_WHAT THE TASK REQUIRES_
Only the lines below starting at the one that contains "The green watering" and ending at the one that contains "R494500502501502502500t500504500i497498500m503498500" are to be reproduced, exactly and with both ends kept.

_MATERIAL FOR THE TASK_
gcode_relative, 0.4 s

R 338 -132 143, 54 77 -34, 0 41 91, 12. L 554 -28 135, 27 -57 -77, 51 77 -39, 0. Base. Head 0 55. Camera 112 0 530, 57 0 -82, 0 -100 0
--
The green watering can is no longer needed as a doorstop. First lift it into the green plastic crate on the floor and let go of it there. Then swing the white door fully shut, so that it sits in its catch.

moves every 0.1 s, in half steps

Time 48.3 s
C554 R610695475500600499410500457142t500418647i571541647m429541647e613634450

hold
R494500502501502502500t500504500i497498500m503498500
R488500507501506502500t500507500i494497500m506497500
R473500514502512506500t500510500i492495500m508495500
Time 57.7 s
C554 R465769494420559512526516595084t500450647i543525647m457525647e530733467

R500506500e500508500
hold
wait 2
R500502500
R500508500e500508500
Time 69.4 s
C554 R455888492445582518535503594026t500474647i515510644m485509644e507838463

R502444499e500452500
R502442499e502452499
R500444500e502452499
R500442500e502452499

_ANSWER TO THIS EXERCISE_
The green watering can is no longer needed as a doorstop. First lift it into the green plastic crate on the floor and let go of it there. Then swing the white door fully shut, so that it sits in its catch.

moves every 0.1 s, in half steps

Time 48.3 s
C554 R610695475500600499410500457142t500418647i571541647m429541647e613634450

hold
R494500502501502502500t500504500i497498500m503498500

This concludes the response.